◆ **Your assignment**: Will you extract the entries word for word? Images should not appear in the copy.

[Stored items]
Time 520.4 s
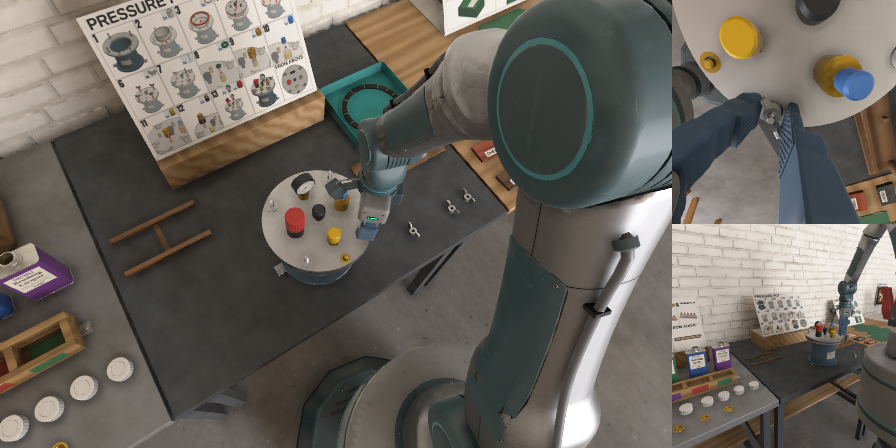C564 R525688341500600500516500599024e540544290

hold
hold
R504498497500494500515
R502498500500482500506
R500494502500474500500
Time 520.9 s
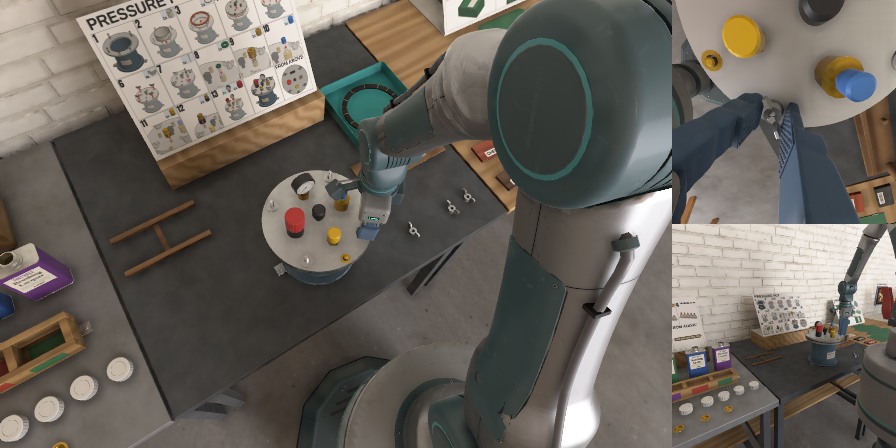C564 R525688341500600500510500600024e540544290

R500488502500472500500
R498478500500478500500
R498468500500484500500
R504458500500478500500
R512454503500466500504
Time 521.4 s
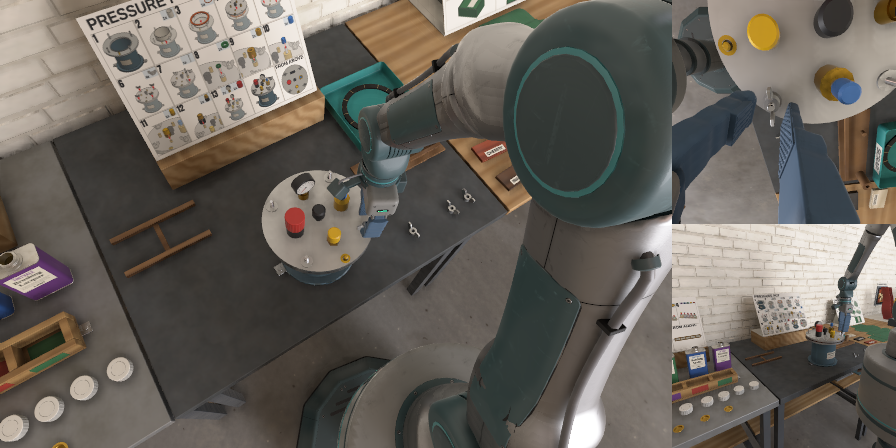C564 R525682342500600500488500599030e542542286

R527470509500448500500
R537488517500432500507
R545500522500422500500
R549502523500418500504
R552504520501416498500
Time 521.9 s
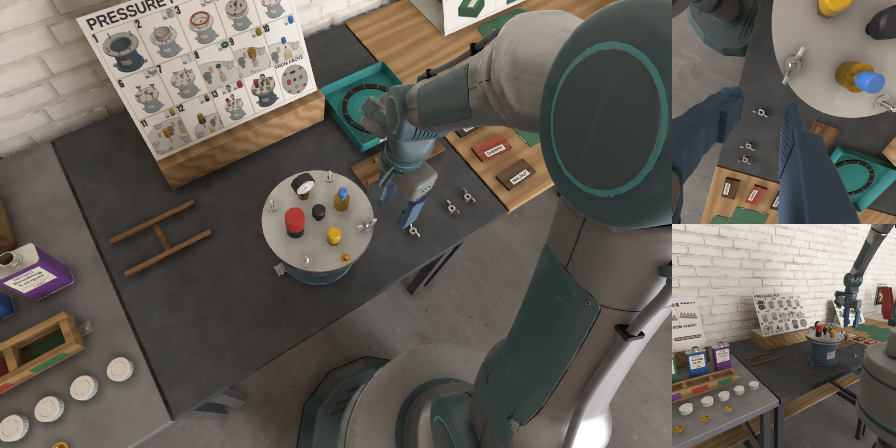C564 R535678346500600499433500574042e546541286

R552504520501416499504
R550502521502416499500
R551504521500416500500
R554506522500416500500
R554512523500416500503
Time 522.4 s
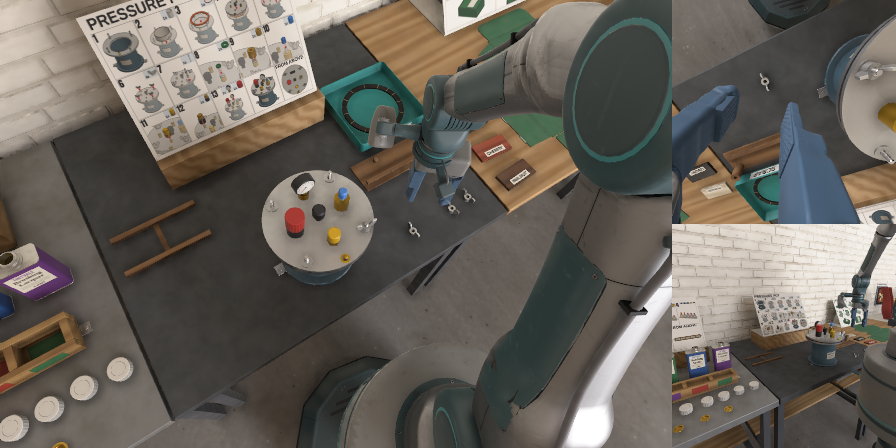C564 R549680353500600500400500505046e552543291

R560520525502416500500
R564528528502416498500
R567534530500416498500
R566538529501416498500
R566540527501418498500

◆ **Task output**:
Time 520.4 s
C564 R525688341500600500516500599024e540544290

hold
hold
R504498497500494500515
R502498500500482500506
R500494502500474500500
Time 520.9 s
C564 R525688341500600500510500600024e540544290

R500488502500472500500
R498478500500478500500
R498468500500484500500
R504458500500478500500
R512454503500466500504
Time 521.4 s
C564 R525682342500600500488500599030e542542286

R527470509500448500500
R537488517500432500507
R545500522500422500500
R549502523500418500504
R552504520501416498500
Time 521.9 s
C564 R535678346500600499433500574042e546541286

R552504520501416499504
R550502521502416499500
R551504521500416500500
R554506522500416500500
R554512523500416500503
Time 522.4 s
C564 R549680353500600500400500505046e552543291

R560520525502416500500
R564528528502416498500
R567534530500416498500
R566538529501416498500
R566540527501418498500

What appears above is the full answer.